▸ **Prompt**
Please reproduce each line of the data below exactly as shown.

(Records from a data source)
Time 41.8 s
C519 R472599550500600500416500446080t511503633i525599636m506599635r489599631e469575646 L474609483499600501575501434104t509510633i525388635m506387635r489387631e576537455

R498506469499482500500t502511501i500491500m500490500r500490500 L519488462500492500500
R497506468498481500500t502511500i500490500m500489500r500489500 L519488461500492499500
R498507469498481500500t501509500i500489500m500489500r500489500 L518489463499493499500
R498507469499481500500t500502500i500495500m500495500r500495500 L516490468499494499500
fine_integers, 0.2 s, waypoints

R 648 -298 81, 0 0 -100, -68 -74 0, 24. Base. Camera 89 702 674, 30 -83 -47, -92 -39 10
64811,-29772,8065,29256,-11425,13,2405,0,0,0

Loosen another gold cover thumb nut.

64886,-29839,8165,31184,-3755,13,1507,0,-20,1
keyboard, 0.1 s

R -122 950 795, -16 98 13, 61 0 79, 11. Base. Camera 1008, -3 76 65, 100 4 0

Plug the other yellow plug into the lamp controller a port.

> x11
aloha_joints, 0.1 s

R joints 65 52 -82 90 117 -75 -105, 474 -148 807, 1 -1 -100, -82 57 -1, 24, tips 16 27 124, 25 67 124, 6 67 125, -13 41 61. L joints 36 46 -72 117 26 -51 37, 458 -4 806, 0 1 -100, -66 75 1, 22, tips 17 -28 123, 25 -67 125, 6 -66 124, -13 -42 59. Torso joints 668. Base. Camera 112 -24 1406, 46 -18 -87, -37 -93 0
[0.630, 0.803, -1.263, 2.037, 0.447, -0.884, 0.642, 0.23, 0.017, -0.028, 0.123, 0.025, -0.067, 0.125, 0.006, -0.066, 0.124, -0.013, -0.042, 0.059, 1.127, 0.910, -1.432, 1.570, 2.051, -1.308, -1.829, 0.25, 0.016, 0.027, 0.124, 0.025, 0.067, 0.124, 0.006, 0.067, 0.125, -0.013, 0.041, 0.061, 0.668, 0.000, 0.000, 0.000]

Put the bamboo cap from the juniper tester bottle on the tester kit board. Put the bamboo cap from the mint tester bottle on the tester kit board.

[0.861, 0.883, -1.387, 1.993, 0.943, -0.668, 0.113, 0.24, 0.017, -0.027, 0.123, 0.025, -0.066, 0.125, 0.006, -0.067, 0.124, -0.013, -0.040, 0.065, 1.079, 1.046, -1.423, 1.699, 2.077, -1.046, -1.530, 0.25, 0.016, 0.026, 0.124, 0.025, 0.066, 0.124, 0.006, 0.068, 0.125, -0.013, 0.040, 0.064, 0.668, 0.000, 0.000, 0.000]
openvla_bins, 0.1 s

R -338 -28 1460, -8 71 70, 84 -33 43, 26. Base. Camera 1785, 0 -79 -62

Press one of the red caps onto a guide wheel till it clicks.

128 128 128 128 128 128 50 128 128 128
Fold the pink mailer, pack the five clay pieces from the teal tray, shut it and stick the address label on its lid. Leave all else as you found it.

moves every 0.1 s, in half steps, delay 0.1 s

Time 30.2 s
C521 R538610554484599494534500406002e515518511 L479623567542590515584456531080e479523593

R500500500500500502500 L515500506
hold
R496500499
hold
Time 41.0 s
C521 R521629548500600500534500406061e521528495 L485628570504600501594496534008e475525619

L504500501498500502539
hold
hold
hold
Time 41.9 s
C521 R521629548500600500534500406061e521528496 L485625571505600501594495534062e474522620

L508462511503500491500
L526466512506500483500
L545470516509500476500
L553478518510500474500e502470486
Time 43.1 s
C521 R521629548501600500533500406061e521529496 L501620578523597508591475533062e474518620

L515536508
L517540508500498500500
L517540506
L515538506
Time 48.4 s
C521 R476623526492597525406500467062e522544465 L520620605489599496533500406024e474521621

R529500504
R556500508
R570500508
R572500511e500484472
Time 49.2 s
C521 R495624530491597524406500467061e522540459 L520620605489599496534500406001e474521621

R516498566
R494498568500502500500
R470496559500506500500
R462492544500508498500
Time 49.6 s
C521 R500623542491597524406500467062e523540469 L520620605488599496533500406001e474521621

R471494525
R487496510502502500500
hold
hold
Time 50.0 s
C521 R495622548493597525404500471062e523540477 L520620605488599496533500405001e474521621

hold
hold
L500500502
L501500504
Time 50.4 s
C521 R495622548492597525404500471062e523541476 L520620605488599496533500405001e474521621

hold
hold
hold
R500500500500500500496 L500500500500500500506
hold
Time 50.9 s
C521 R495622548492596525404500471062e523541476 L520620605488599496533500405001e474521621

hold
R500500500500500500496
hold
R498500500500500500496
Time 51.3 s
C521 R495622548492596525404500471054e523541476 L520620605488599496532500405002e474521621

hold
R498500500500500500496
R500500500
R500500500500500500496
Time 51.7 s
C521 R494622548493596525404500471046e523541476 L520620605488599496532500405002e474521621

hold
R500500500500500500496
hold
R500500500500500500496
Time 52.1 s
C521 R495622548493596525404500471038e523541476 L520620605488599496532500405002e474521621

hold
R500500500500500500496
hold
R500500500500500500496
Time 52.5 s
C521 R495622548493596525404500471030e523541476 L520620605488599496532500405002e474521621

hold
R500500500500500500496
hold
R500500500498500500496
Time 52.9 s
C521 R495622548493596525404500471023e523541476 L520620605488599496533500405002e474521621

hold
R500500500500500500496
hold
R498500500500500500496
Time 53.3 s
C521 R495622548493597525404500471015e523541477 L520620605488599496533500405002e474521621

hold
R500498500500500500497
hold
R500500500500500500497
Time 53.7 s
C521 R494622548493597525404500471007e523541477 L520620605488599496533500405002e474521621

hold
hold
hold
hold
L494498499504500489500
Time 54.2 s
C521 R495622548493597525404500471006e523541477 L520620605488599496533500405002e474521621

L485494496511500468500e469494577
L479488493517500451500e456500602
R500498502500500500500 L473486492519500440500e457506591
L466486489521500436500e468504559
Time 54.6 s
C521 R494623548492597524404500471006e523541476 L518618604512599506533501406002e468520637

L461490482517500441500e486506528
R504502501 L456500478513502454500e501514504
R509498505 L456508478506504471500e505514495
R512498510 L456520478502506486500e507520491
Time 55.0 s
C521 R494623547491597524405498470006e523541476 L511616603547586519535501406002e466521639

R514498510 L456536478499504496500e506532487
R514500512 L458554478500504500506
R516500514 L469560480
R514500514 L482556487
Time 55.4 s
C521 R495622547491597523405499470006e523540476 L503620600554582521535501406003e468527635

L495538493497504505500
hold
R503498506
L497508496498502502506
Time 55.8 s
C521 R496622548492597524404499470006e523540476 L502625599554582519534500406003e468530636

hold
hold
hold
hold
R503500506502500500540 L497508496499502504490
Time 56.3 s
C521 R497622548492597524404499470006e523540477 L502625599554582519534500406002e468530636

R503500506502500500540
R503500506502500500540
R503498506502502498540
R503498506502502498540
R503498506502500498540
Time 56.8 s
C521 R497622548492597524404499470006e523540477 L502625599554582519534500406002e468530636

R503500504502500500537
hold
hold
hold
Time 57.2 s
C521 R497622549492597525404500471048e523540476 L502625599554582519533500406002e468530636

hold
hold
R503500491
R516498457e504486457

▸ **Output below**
Time 41.8 s
C519 R472599550500600500416500446080t511503633i525599636m506599635r489599631e469575646 L474609483499600501575501434104t509510633i525388635m506387635r489387631e576537455

R498506469499482500500t502511501i500491500m500490500r500490500 L519488462500492500500
R497506468498481500500t502511500i500490500m500489500r500489500 L519488461500492499500
R498507469498481500500t501509500i500489500m500489500r500489500 L518489463499493499500
R498507469499481500500t500502500i500495500m500495500r500495500 L516490468499494499500
fine_integers, 0.2 s, waypoints

R 648 -298 81, 0 0 -100, -68 -74 0, 24. Base. Camera 89 702 674, 30 -83 -47, -92 -39 10
64811,-29772,8065,29256,-11425,13,2405,0,0,0

Loosen another gold cover thumb nut.

64886,-29839,8165,31184,-3755,13,1507,0,-20,1
keyboard, 0.1 s

R -122 950 795, -16 98 13, 61 0 79, 11. Base. Camera 1008, -3 76 65, 100 4 0

Plug the other yellow plug into the lamp controller a port.

> x11
aloha_joints, 0.1 s

R joints 65 52 -82 90 117 -75 -105, 474 -148 807, 1 -1 -100, -82 57 -1, 24, tips 16 27 124, 25 67 124, 6 67 125, -13 41 61. L joints 36 46 -72 117 26 -51 37, 458 -4 806, 0 1 -100, -66 75 1, 22, tips 17 -28 123, 25 -67 125, 6 -66 124, -13 -42 59. Torso joints 668. Base. Camera 112 -24 1406, 46 -18 -87, -37 -93 0
[0.630, 0.803, -1.263, 2.037, 0.447, -0.884, 0.642, 0.23, 0.017, -0.028, 0.123, 0.025, -0.067, 0.125, 0.006, -0.066, 0.124, -0.013, -0.042, 0.059, 1.127, 0.910, -1.432, 1.570, 2.051, -1.308, -1.829, 0.25, 0.016, 0.027, 0.124, 0.025, 0.067, 0.124, 0.006, 0.067, 0.125, -0.013, 0.041, 0.061, 0.668, 0.000, 0.000, 0.000]

Put the bamboo cap from the juniper tester bottle on the tester kit board. Put the bamboo cap from the mint tester bottle on the tester kit board.

[0.861, 0.883, -1.387, 1.993, 0.943, -0.668, 0.113, 0.24, 0.017, -0.027, 0.123, 0.025, -0.066, 0.125, 0.006, -0.067, 0.124, -0.013, -0.040, 0.065, 1.079, 1.046, -1.423, 1.699, 2.077, -1.046, -1.530, 0.25, 0.016, 0.026, 0.124, 0.025, 0.066, 0.124, 0.006, 0.068, 0.125, -0.013, 0.040, 0.064, 0.668, 0.000, 0.000, 0.000]
openvla_bins, 0.1 s

R -338 -28 1460, -8 71 70, 84 -33 43, 26. Base. Camera 1785, 0 -79 -62

Press one of the red caps onto a guide wheel till it clicks.

128 128 128 128 128 128 50 128 128 128
Fold the pink mailer, pack the five clay pieces from the teal tray, shut it and stick the address label on its lid. Leave all else as you found it.

moves every 0.1 s, in half steps, delay 0.1 s

Time 30.2 s
C521 R538610554484599494534500406002e515518511 L479623567542590515584456531080e479523593

R500500500500500502500 L515500506
hold
R496500499
hold
Time 41.0 s
C521 R521629548500600500534500406061e521528495 L485628570504600501594496534008e475525619

L504500501498500502539
hold
hold
hold
Time 41.9 s
C521 R521629548500600500534500406061e521528496 L485625571505600501594495534062e474522620

L508462511503500491500
L526466512506500483500
L545470516509500476500
L553478518510500474500e502470486
Time 43.1 s
C521 R521629548501600500533500406061e521529496 L501620578523597508591475533062e474518620

L515536508
L517540508500498500500
L517540506
L515538506
Time 48.4 s
C521 R476623526492597525406500467062e522544465 L520620605489599496533500406024e474521621

R529500504
R556500508
R570500508
R572500511e500484472
Time 49.2 s
C521 R495624530491597524406500467061e522540459 L520620605489599496534500406001e474521621

R516498566
R494498568500502500500
R470496559500506500500
R462492544500508498500
Time 49.6 s
C521 R500623542491597524406500467062e523540469 L520620605488599496533500406001e474521621

R471494525
R487496510502502500500
hold
hold
Time 50.0 s
C521 R495622548493597525404500471062e523540477 L520620605488599496533500405001e474521621

hold
hold
L500500502
L501500504
Time 50.4 s
C521 R495622548492597525404500471062e523541476 L520620605488599496533500405001e474521621

hold
hold
hold
R500500500500500500496 L500500500500500500506
hold
Time 50.9 s
C521 R495622548492596525404500471062e523541476 L520620605488599496533500405001e474521621

hold
R500500500500500500496
hold
R498500500500500500496
Time 51.3 s
C521 R495622548492596525404500471054e523541476 L520620605488599496532500405002e474521621

hold
R498500500500500500496
R500500500
R500500500500500500496
Time 51.7 s
C521 R494622548493596525404500471046e523541476 L520620605488599496532500405002e474521621

hold
R500500500500500500496
hold
R500500500500500500496
Time 52.1 s
C521 R495622548493596525404500471038e523541476 L520620605488599496532500405002e474521621

hold
R500500500500500500496
hold
R500500500500500500496
Time 52.5 s
C521 R495622548493596525404500471030e523541476 L520620605488599496532500405002e474521621

hold
R500500500500500500496
hold
R500500500498500500496
Time 52.9 s
C521 R495622548493596525404500471023e523541476 L520620605488599496533500405002e474521621

hold
R500500500500500500496
hold
R498500500500500500496
Time 53.3 s
C521 R495622548493597525404500471015e523541477 L520620605488599496533500405002e474521621

hold
R500498500500500500497
hold
R500500500500500500497
Time 53.7 s
C521 R494622548493597525404500471007e523541477 L520620605488599496533500405002e474521621

hold
hold
hold
hold
L494498499504500489500
Time 54.2 s
C521 R495622548493597525404500471006e523541477 L520620605488599496533500405002e474521621

L485494496511500468500e469494577
L479488493517500451500e456500602
R500498502500500500500 L473486492519500440500e457506591
L466486489521500436500e468504559
Time 54.6 s
C521 R494623548492597524404500471006e523541476 L518618604512599506533501406002e468520637

L461490482517500441500e486506528
R504502501 L456500478513502454500e501514504
R509498505 L456508478506504471500e505514495
R512498510 L456520478502506486500e507520491
Time 55.0 s
C521 R494623547491597524405498470006e523541476 L511616603547586519535501406002e466521639

R514498510 L456536478499504496500e506532487
R514500512 L458554478500504500506
R516500514 L469560480
R514500514 L482556487
Time 55.4 s
C521 R495622547491597523405499470006e523540476 L503620600554582521535501406003e468527635

L495538493497504505500
hold
R503498506
L497508496498502502506
Time 55.8 s
C521 R496622548492597524404499470006e523540476 L502625599554582519534500406003e468530636

hold
hold
hold
hold
R503500506502500500540 L497508496499502504490
Time 56.3 s
C521 R497622548492597524404499470006e523540477 L502625599554582519534500406002e468530636

R503500506502500500540
R503500506502500500540
R503498506502502498540
R503498506502502498540
R503498506502500498540
Time 56.8 s
C521 R497622548492597524404499470006e523540477 L502625599554582519534500406002e468530636

R503500504502500500537
hold
hold
hold
Time 57.2 s
C521 R497622549492597525404500471048e523540476 L502625599554582519533500406002e468530636

hold
hold
R503500491
R516498457e504486457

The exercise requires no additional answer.